La semaine a été humiliante pour près de 300 mercenaires roumains recrutés pour combattre aux côtés de l'armée en République démocratique du Congo.

Leur reddition à la suite d'un assaut des rebelles sur la ville de Goma, dans l'est du pays, a également brisé les rêves de ceux qui s'étaient engagés pour gagner beaucoup d'argent.

La BBC a vu des contrats qui montrent que ces soldats engagés étaient payés environ 5 000 dollars par mois.

Les Roumains ont été engagés pour aider l'armée à combattre les rebelles du M23, soutenus par le Rwanda, qui affirment se battre pour protéger les droits de la minorité ethnique tutsie de la République démocratique du Congo.

Lorsque l'offensive sur Goma a commencé dans la nuit de dimanche à lundi, les Roumains ont été contraints de se réfugier dans une base de maintien de la paix de l'ONU.

« Les rebelles du M23 ont été soutenus par des troupes et des équipements militaires de pointe du Rwanda et ont réussi à atteindre nos positions autour de la ville de Goma », a déclaré lundi Constantin Timofti, décrit comme un coordinateur du groupe, à la chaîne roumaine TVR.

« L'armée nationale a abandonné le combat et nous avons été contraints de nous retirer.

Le porte-parole du ministère roumain des affaires étrangères, Andrei Țărnea, a déclaré à la BBC que des négociations « complexes » avaient suivi, au terme desquelles le M23 avait remis les combattants roumains - qu'il a décrits comme des employés privés du gouvernement de la République démocratique du Congo en mission de formation militaire - au Rwanda.

Goma se trouve juste à la frontière avec le Rwanda et les mercenaires ont été filmés par des journalistes alors qu'ils traversaient la frontière, se soumettant à des fouilles corporelles et à d'autres contrôles.

Avant qu'ils ne traversent la frontière, des enregistrements téléphoniques montrent le commandant du M23, Willy Ngoma, réprimandant l'un des Roumains en français, lui demandant de s'asseoir sur le sol, de croiser les jambes et de mettre les mains sur la tête.

Il l'interroge sur sa formation militaire - elle a été dispensée par la Légion étrangère française, répond le Roumain.

« Ils t'ont recruté avec un salaire de 8 000 dollars par mois, tu manges bien », a crié Ngoma, soulignant la disparité entre ce salaire et celui d'une recrue de l'armée congolaise.

« Nous nous battons pour notre avenir.
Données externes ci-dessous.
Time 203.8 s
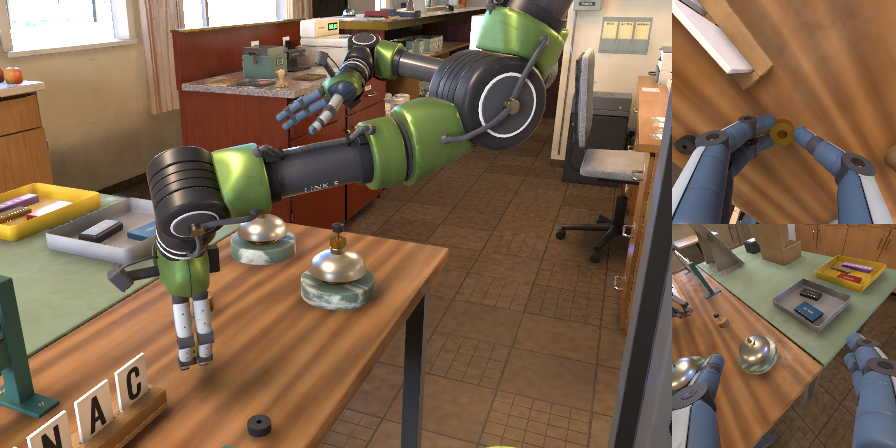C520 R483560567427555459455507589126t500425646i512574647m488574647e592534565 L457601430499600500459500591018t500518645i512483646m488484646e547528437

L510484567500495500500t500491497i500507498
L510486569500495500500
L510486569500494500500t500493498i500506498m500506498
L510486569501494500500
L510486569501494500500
Ne venez pas chercher l'aventure ici », a-t-il prévenu.

Les mercenaires travaillaient avec l'armée congolaise - que l'on voit ici en janvier au nord-ouest de Goma. Photo prise à partir d'un véhicule montrant un mercenaire armé, vêtu d'un treillis militaire et d'un sac à dos noir, marchant le long d'une route au nord-ouest de Goma. Derrière lui se trouve un camion de l'armée congolaise avec un canon monté. Deux civils de sexe masculin sont également photographiés en train de marcher - 23 janvier 2025 Crédit photo,AFP


On ne sait pas exactement où Ngoma a obtenu le chiffre de 8 000 dollars, mais le contrat montré à la BBC par un ancien mercenaire roumain en octobre précisait que la « rémunération strictement confidentielle » pour le personnel supérieur commençait à 5 000 dollars par mois pendant le service actif et à 3 000 dollars pendant les périodes de congé.
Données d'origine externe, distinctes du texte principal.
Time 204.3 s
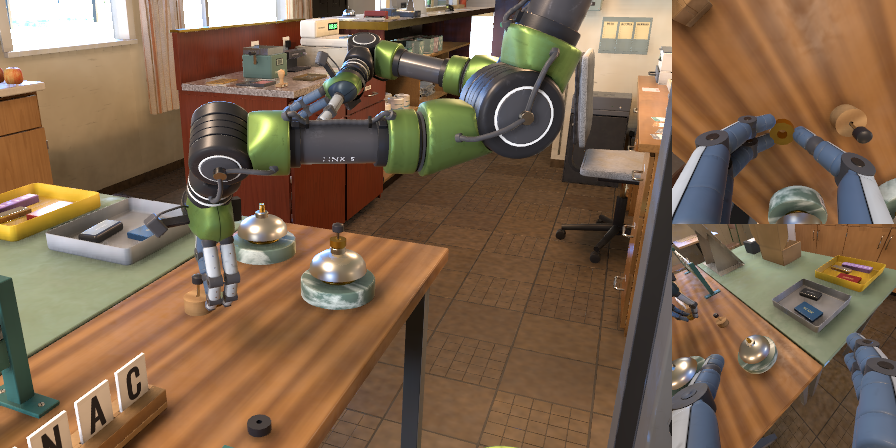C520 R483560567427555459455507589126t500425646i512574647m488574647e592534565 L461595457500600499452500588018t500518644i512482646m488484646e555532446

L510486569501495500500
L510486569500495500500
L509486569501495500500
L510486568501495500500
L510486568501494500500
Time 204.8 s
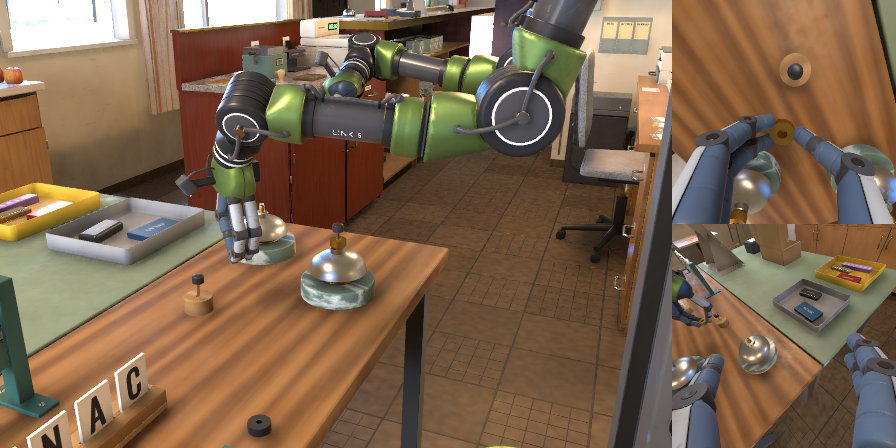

L'accord prévoit une « période indéfinie » de service, les contractants devant faire une pause d'un mois tous les trois mois de déploiement.

J'avais rencontré l'ex-mercenaire dans la capitale roumaine, Bucarest, où j'étais allé enquêter sur Asociatia RALF, qui, selon un groupe d'experts de l'ONU, est une entreprise roumaine composée d'« anciens Roumains de la Légion étrangère française ».
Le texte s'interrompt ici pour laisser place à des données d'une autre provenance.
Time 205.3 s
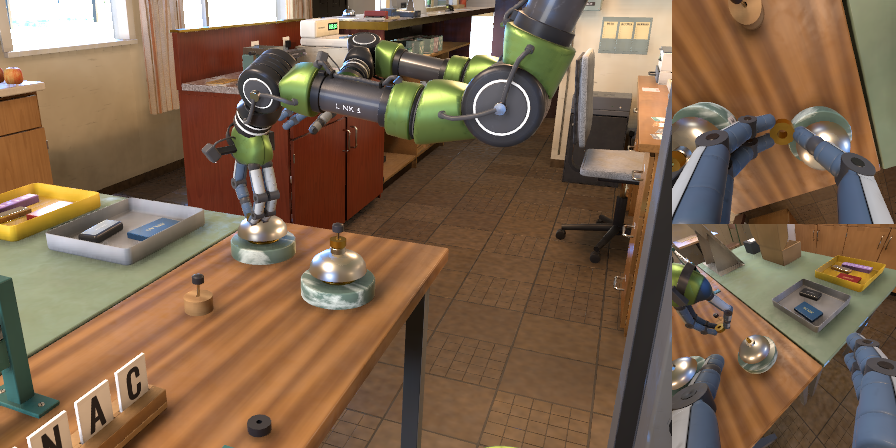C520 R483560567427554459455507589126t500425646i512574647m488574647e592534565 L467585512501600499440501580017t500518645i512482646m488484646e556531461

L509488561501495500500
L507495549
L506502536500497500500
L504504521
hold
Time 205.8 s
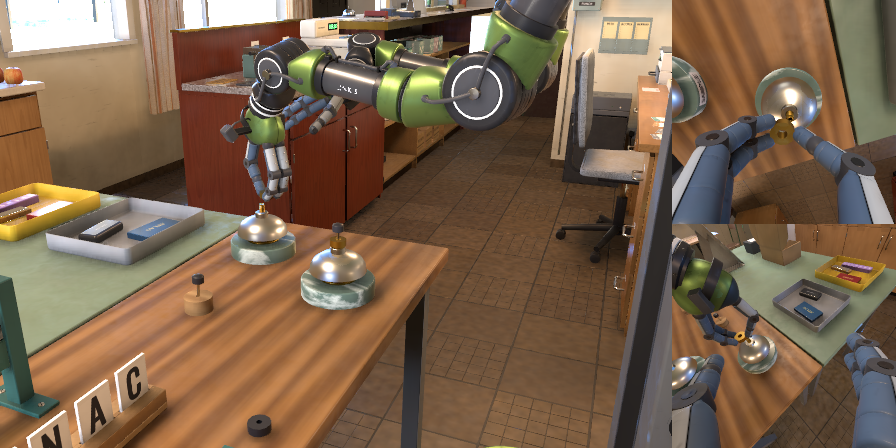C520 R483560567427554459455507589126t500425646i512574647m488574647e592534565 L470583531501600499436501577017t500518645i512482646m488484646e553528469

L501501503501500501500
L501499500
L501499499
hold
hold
Elle est dirigée par Horațiu Potra, un Roumain qui se décrit comme un instructeur militaire.

En juin, alors que je me trouvais à Goma, j'ai remarqué que de tels mercenaires se trouvaient aux points de contrôle et étaient déployés dans la ville, travaillant en étroite collaboration avec l'armée.

Au cours des trois dernières années, d'autres personnes ont rapporté les avoir vus conduire des troupes congolaises dans des véhicules de l'armée.

Horațiu Potra a joué un rôle central dans la formation des troupes en République démocratique du Congo. Horațiu Potra, en treillis militaire et arme au poing, se tient devant une classe de soldats congolais. Crédit photo,Horațiu Potra


« Lorsqu'ils sont arrivés, tout le monde les a qualifiés de Russes », a déclaré à la BBC Fiston Mahamba, cofondateur du groupe de désinformation [?] Check Congo.

« Je pense que cela est lié au groupe de mercenaires russes, Wagner, présent dans plusieurs pays africains.

En fait, Asociatia RALF pourrait également travailler dans toute l'Afrique - son contrat stipulait qu'elle avait plusieurs « sites opérationnels », dont « le Burkina Faso, la République démocratique du Congo, la Côte d'Ivoire, le Niger, le Sénégal, la Sierra Leone, la Gambie et la Guinée ».

Les experts de l'ONU affirment que deux sociétés militaires privées ont été recrutées pour renforcer ses forces en 2022, peu de temps après que le M23 se soit regroupé et ait commencé à capturer des territoires dans le Nord-Kivu.

La province est instable depuis des décennies et de nombreuses milices y opèrent pour tirer profit de ses minerais comme l'or et le coltan, utilisés pour fabriquer des batteries pour les véhicules électriques et les téléphones portables.

La première entreprise à s'être engagée est Agemira RDC, dirigée par Olivier Bazin, un ressortissant franco-congolais. Selon les experts, cette entreprise employait des ressortissants bulgares, biélorusses, géorgiens, algériens, français et congolais.

Cette société était chargée de remettre en état et d'accroître les moyens aériens militaires de la RD Congo, de réhabiliter les aéroports et d'assurer la sécurité physique des aéronefs et d'autres lieux stratégiques.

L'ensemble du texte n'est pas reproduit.